There are a few things we need to keep before us.
First, as our verse reminds us, God wasn’t pleased with the complaining. Remember the serpents? Many in Israel died. Then there was a bronze serpent that gave life. Complaining sees problems. Complaining isn’t thankful. Complaining wants changes and they want someone else to make those changes. Just about anyone can be a backseat driver. It’s different when you are sitting in the driver’s seat. At home, sitting on the couch, everyone can coach the team better than the guy we are watching on TV. It looks easier than what it is. The same for leading God’s people. We don’t realize all the factors that they do. We don’t understand everything that they do. We just want something besides manna and we want it now! So, rather than picking up stones to throw at the leaders, why not drop to your knees and thank the Lord that they are thinking about you and everyone else.
Second, God expects us to be different. The Corinthian passage follows with these words, “Now these things happened to the as an example and they were written for our instruction, upon which the ends of the ages have come.” God told us about complaining Israel. He wants us to be different than that. He wants us to learn. And, when we start on the warpath of complaining, God must think, “These people haven’t learned a thing.” Israel had no examples before them, either good or bad. But we do. These things have been written for us. God expects better out of us. Patience, love and being a team player makes all the difference.
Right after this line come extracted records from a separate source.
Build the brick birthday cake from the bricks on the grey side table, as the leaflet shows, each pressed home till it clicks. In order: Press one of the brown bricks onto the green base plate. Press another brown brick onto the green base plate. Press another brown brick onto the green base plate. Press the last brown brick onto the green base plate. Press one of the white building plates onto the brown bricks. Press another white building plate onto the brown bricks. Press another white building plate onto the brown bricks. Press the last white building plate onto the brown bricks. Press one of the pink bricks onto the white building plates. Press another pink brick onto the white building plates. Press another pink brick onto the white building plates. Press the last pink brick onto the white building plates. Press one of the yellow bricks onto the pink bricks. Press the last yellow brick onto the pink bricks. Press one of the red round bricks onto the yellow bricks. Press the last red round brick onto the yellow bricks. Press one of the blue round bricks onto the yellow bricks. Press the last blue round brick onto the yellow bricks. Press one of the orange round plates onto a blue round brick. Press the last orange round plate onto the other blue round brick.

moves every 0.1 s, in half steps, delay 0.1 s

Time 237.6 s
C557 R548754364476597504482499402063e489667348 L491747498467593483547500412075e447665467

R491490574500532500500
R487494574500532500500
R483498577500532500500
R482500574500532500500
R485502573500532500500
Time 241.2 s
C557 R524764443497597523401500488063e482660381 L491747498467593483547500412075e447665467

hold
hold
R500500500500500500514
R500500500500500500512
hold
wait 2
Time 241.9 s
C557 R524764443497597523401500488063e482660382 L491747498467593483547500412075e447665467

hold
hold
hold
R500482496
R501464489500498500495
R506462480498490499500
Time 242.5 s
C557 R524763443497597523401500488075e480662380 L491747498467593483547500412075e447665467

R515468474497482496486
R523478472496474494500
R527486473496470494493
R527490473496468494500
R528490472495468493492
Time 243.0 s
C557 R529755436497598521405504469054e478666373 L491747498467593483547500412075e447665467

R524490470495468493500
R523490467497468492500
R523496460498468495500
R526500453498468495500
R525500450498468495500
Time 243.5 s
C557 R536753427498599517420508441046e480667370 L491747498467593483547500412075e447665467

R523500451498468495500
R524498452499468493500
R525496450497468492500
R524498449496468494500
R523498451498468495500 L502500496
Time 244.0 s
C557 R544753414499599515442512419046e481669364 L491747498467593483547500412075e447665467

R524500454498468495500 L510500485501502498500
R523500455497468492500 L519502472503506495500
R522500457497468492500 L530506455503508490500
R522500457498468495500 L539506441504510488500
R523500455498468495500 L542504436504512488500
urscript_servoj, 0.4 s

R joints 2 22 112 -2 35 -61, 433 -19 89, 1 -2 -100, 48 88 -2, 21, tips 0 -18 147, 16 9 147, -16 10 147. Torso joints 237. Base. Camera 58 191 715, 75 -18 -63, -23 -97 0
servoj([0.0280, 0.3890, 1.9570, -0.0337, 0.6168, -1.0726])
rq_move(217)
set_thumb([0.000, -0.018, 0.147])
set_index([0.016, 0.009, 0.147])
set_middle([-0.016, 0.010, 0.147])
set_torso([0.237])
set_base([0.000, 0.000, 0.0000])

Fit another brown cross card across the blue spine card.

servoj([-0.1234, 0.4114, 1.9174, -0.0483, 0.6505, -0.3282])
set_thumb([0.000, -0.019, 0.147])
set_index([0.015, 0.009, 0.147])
What other congregations do is between them and the Lord. It’s not our business. We cannot do just what others are doing. We don’t do that in our families? Our circumstances at home are unique to us and we set forth the direction that we want to go. So, God’s leaders must look within the congregation, not the brotherhood, and make the best choices for that group based upon the word of God. Others may disagree. Others may point fingers. Others may complain. Others may do more and faster than what we do. It’s not a time to turn against our leaders who have been there all this time. They have proven themselves before us. And, we must add, it would do a whole lot of good if each congregation minded their own business and just please the Lord. This includes all the ugliness that is found on Facebook by brethren.
Thirdly, what Israel initially wanted, freedom, they never fully embraced. They became slaves to their foul moods and complaints. They became slaves to disobedience and sin. They became slaves to themselves. They never enjoyed what they could have. Forty years as nomads. Forty years of marching about in a desert. Forty years of complaining. I’ve found that for some people complaining is their nature. They are not happy unless they complain. On a sunny day, “It’s too bright.” On a rainy day, “It’s too wet.” Food is never just right. The temperature of the room is never just right. Church services are never just right. Nothing is ever just right. And, if somehow these folks ever made it to Heaven, they’d find something to complain about up there. A complaining heart and a thankful heart don’t fit together well. The more we complain, the more miserable we are. And, the more miserable we are, the less thankful we become. And, like Israel of old, we become our own prisoner. Miserable, unhappy and like a spoiled child that can’t make up it’s mind whether to go outside or come inside. Don’t be that way! The choice is yours.
A funny thing about “chicken in the pot.” A while back we were celebrating one of the kids birthdays. My wife asked, “what would you like for dinner?” The reply, yep, ole’ chicken in the pot! After all these years!
Be a blessing to your congregation, not a stick in the mud. Be helpful. Be understanding. Be patient. These are difficult times and there is so much to consider.